Dare we compare it to a summer's day?

Poetry finally replaced prose from first light this morning, as the country woke up to the news that the seeds of sacrifice planted in the winter will soon turn to the darling buds of freedom.

Under the hours of darkness and behind the white glow of Government Buildings, what was described as a "sober presentation" from NPHET to senior ministers gave way to an unexpected twist.

The public health experts were offering an uncharacteristically clement pass to reopen society and the economy at a quicker pace than had been expected. It came, according to one minister present, as a "pleasant surprise".

The Government finally had some good news to offer - with the cover that it was entirely in line with what the public health experts advised. We could finally see a summer breeze blow away the winter storm, and find out what happens to locked down citizens when it gets warm.

From 10 May, people would be allowed to travel across county boundaries throughout the country. Visits would be allowed in back gardens, team training could resume, 50 would be able to attend church services and, to the personal relief of many, including the Taoiseach, we could finally get our hair cut.

A week later from 17 May, all shops could reopen. From 2 June, gyms, hotels and guesthouses and outdoor hospitality would be reopened. Ministers were being given a license to agree to the biggest, and most surprising, shift in public health guidelines since the start of the pandemic.

"Full of hope this morning," tweeted Tánaiste Leo Varadkar, ahead of Cabinet meeting to sign-off on the measures.

By tea-time, when the Taoiseach came down the steps of Government Buildings - by now, well worn down by the weight of bad news – the change in mood could be felt in the air. "Ta an samhradh ag teacht," Micheál Martin declared.

"As disruptive, as lonely, as frustration and as sad as the last year has been, we are getting through it. A degree of normality is returning," he said, clearly a weight lifting.

To some ministers, the easing of restrictions is indeed a leap of faith. It is a gamble that can be considered bold for a Government that was so badly stung by its decision to reopen before Christmas, which led to a surge in cases and the subsequent harsh lockdown.

But this time, it's a risk that ministers have calculated they are comfortable with taking.

For a start, the Cabinet has the cover of NPHET who advised the Government that the path they recommended carried a "low to moderate risk". They are not deviating from its advice, in any way.

There is an acknowledgment too that a political context is factored in: that there are limits to how much more lockdown people would have taken and there was need to give a little to get a lot.

Secondly, while the measures are significant, they do not include any major indoor gatherings.The reopening of hotels is still five weeks away, one minister pointed out.
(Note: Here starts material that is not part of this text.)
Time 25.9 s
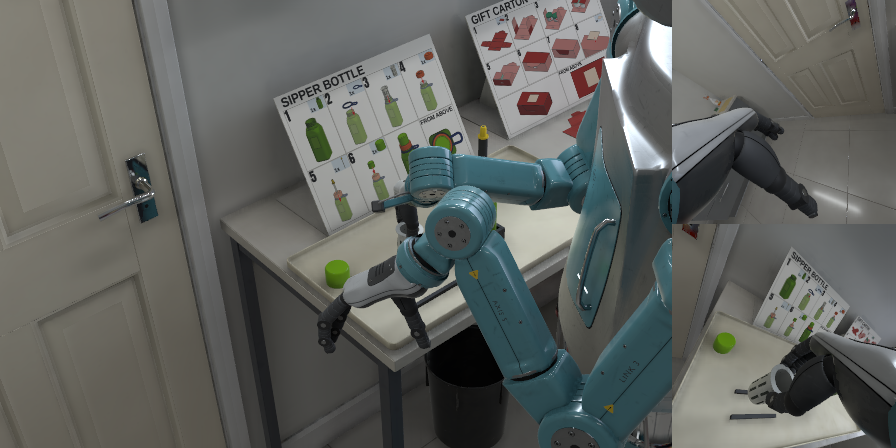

Between now and then, indoor mixing will be limited to shops, salons, libraries and museums.

Unlike December, when indoor dining was opened briefly and people were gathering indoors, there is unlikely to be any "big bang" negative impact from the next few weeks of easing, ministers noted. And if things turn in a different direction, there is enough capacity to slam on the breaks.

Thirdly, there is growing optimism around the vaccine rollout, on which the entire reopening plan is now contingent.
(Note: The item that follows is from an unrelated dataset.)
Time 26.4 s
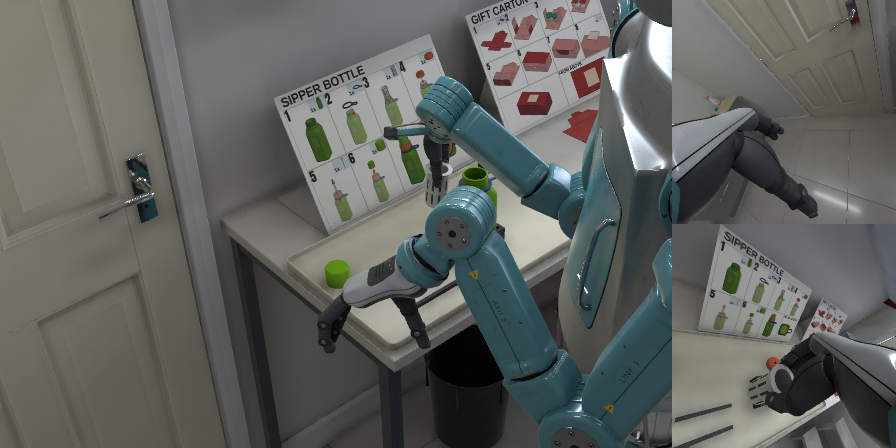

The re-opening is dependent "within reason", according to sources, on the 80% "or there abouts" vaccination target being met by the end of June. Some 211,000 vaccines were administered in the past seven days, giving rise to growing confidence within Government about the programme.

The Taoiseach described how there are few families across the country that have not witnessed at first hand the sense of relief with a loved one receiving a vaccine. "That will continue and accelerate significantly over the weeks ahead and as it does, the list of options available to us continues to grow."

If this happens, in parallel with the May reopening stages going well, then "we are on solid ground", one minister said.

Sources also indicate that this points to a potential reopening of all hospitality by the middle of July, but also caution that a lot has to go right between now and then.

There is another consideration too: While the loosening of restrictions brings new freedoms, it can also bring new tensions. The Government will be keen to avoid any concerns around inter-generational fairness if younger generations are waiting for vaccines while older cohorts enjoy a "vaccine bonus".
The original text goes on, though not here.